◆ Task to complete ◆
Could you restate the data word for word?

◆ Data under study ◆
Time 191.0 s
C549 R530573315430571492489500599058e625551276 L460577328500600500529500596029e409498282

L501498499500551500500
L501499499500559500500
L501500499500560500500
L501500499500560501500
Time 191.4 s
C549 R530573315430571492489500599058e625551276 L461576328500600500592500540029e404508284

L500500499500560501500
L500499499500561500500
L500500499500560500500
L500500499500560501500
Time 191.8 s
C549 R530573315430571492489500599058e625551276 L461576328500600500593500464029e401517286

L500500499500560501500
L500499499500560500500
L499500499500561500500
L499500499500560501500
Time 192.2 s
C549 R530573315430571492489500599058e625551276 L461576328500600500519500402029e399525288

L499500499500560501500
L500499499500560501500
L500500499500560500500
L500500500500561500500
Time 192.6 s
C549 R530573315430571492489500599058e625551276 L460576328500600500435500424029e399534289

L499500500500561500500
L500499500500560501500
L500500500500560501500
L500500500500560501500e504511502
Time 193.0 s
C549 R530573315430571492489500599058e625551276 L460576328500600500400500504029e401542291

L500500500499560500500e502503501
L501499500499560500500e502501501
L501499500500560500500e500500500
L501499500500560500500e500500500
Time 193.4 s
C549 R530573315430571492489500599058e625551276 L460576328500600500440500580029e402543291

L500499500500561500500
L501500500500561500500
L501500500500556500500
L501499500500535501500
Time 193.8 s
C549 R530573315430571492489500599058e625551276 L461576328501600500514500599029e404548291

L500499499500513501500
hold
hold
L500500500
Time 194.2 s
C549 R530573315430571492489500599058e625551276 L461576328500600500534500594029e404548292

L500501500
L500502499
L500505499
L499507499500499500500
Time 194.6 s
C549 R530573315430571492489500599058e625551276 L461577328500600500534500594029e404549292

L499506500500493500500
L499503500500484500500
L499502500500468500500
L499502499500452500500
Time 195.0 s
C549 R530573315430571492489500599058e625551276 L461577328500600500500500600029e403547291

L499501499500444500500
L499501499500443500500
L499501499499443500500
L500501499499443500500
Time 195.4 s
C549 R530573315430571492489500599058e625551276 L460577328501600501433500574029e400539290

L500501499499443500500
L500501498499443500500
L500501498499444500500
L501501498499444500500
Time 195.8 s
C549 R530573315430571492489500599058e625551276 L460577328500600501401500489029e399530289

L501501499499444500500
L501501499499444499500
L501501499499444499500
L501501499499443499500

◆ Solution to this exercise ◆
Time 191.0 s
C549 R530573315430571492489500599058e625551276 L460577328500600500529500596029e409498282

L501498499500551500500
L501499499500559500500
L501500499500560500500
L501500499500560501500
Time 191.4 s
C549 R530573315430571492489500599058e625551276 L461576328500600500592500540029e404508284

L500500499500560501500
L500499499500561500500
L500500499500560500500
L500500499500560501500
Time 191.8 s
C549 R530573315430571492489500599058e625551276 L461576328500600500593500464029e401517286

L500500499500560501500
L500499499500560500500
L499500499500561500500
L499500499500560501500
Time 192.2 s
C549 R530573315430571492489500599058e625551276 L461576328500600500519500402029e399525288

L499500499500560501500
L500499499500560501500
L500500499500560500500
L500500500500561500500
Time 192.6 s
C549 R530573315430571492489500599058e625551276 L460576328500600500435500424029e399534289

L499500500500561500500
L500499500500560501500
L500500500500560501500
L500500500500560501500e504511502
Time 193.0 s
C549 R530573315430571492489500599058e625551276 L460576328500600500400500504029e401542291

L500500500499560500500e502503501
L501499500499560500500e502501501
L501499500500560500500e500500500
L501499500500560500500e500500500
Time 193.4 s
C549 R530573315430571492489500599058e625551276 L460576328500600500440500580029e402543291

L500499500500561500500
L501500500500561500500
L501500500500556500500
L501499500500535501500
Time 193.8 s
C549 R530573315430571492489500599058e625551276 L461576328501600500514500599029e404548291

L500499499500513501500
hold
hold
L500500500
Time 194.2 s
C549 R530573315430571492489500599058e625551276 L461576328500600500534500594029e404548292

L500501500
L500502499
L500505499
L499507499500499500500
Time 194.6 s
C549 R530573315430571492489500599058e625551276 L461577328500600500534500594029e404549292

L499506500500493500500
L499503500500484500500
L499502500500468500500
L499502499500452500500
Time 195.0 s
C549 R530573315430571492489500599058e625551276 L461577328500600500500500600029e403547291

L499501499500444500500
L499501499500443500500
L499501499499443500500
L500501499499443500500
Time 195.4 s
C549 R530573315430571492489500599058e625551276 L460577328501600501433500574029e400539290

L500501499499443500500
L500501498499443500500
L500501498499444500500
L501501498499444500500
Time 195.8 s
C549 R530573315430571492489500599058e625551276 L460577328500600501401500489029e399530289

L501501499499444500500
L501501499499444499500
L501501499499444499500
L501501499499443499500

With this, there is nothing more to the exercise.